Nach dem LKW-Anschlag auf einen Berliner Weihnachtsmarkt, der zwölf Menschen das Leben kostet, wird der mutmassliche IS-Terrorist bei einer Routinekontrolle in Mailand von einer Polizeistreife erschossen.

Der Kommentar:
Der Ruf nach Besonnenheit, der nach islamistischen Anschlägen schon fast ritualisiert ertönt, klingt diesmal seltsam hohl. Denn Besonnenheit kann nicht die Antwort auf schwere Fehler der Behörden sein. Der Fall des tunesischen Islamisten Anis Amri offenbart ein Versagen der Asyl- und Sicherheitsbehörden, aber auch der Justiz.

Als Anis Amri 2011 nach Italien übersetzt, ist er ein Krimineller auf der Flucht. Auch in Italien wird er straffällig, sitzt vier Jahre im Gefängnis, radikalisiert sich. Sein Asylgesuch: abgelehnt. Trotz Schengen und Eurodac-System erreichen diese Informationen die deutschen Behörden nicht. Das Asyl-Prozedere geht in Deutschland von vorne los. Dort muss Amri geduldet werden, weil Tunesien ihn nicht zurücknimmt. Als Geduldeter dürfte er sich gemäss Gesetz nicht frei bewegen. Doch Amri bewegt sich frei.

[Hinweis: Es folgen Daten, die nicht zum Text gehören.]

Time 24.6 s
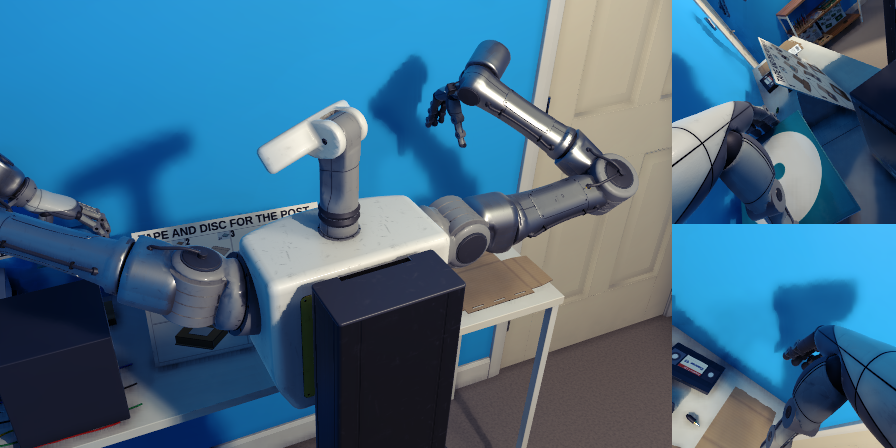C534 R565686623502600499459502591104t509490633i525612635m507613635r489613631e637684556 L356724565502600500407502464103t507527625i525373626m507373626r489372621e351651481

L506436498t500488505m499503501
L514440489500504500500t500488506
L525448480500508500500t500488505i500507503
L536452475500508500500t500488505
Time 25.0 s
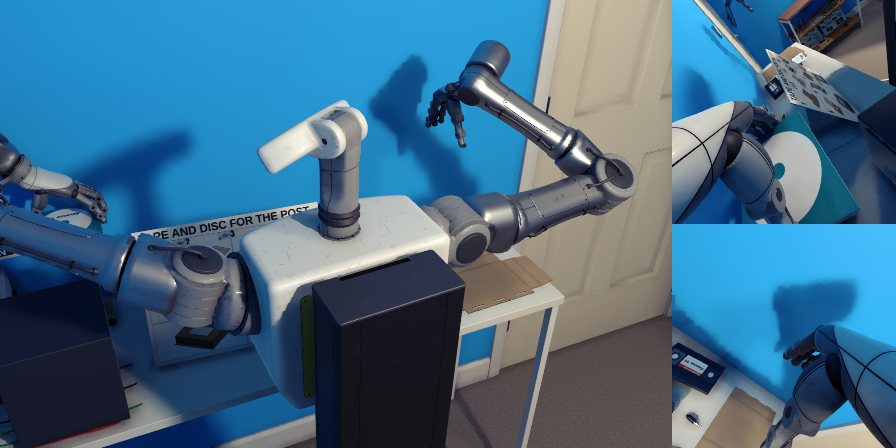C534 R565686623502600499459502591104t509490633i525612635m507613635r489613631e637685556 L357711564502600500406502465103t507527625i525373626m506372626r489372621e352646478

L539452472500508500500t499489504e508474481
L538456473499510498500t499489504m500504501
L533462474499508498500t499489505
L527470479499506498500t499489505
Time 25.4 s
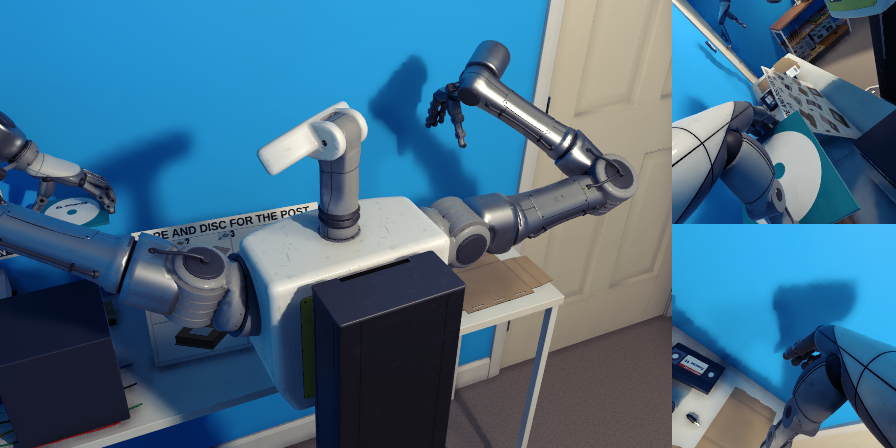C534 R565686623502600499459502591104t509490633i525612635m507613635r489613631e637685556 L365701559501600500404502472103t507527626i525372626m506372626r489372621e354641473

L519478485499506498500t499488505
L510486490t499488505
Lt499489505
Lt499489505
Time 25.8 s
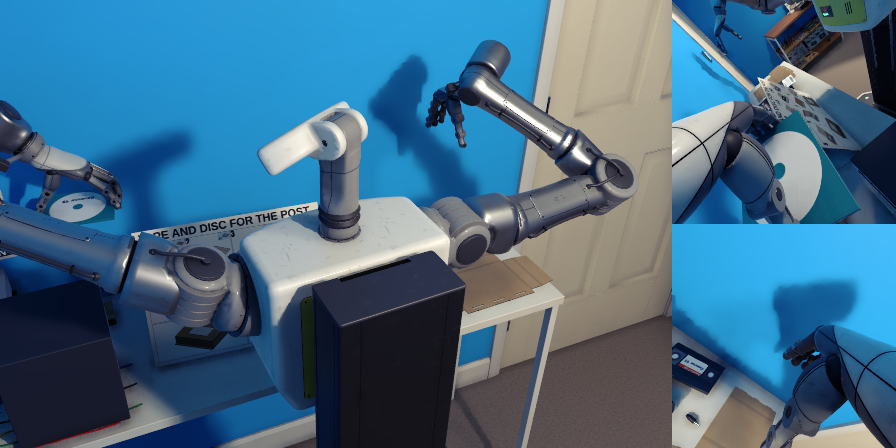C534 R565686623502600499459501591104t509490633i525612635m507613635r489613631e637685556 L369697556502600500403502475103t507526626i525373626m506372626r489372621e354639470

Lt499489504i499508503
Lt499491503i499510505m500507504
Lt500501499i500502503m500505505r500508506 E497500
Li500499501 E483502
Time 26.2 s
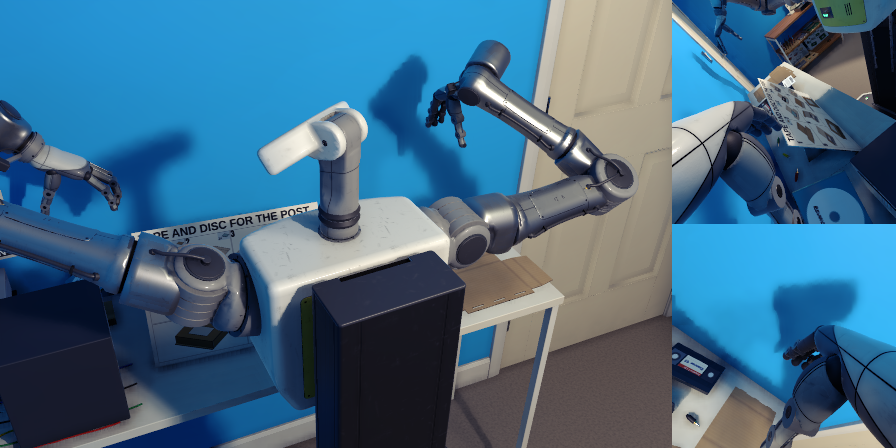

Es kommt noch besser: Bereits im September und nochmals im Oktober dieses Jahres warnte der marokkanische Geheimdienst den deutschen Geheimdienst vor konkreten Anschlagsplänen. Sogar gegenüber verdeckten Ermittlern gibt Amri zu, Terrorpläne zu hegen. Nichts passiert.

Nicht nur in Deutschland, auch in der Schweiz ertönt jetzt der Ruf nach schärferen Gesetzen. Doch ein Ausbau der Präventivhaft wäre ein weiterer, gefährlicher Schritt Richtung Gesinnungsjustiz. Der Rechtsstaat kennt Grenzen, Terroristen kennen keine. Dieses Dilemma ist nicht zu lösen. Aber bestehende Gesetze müssen konsequent durchgesetzt werden. Denn versagt der Staat wie im Fall von Anis Amri, stirbt als nächstes der Rechtstaat.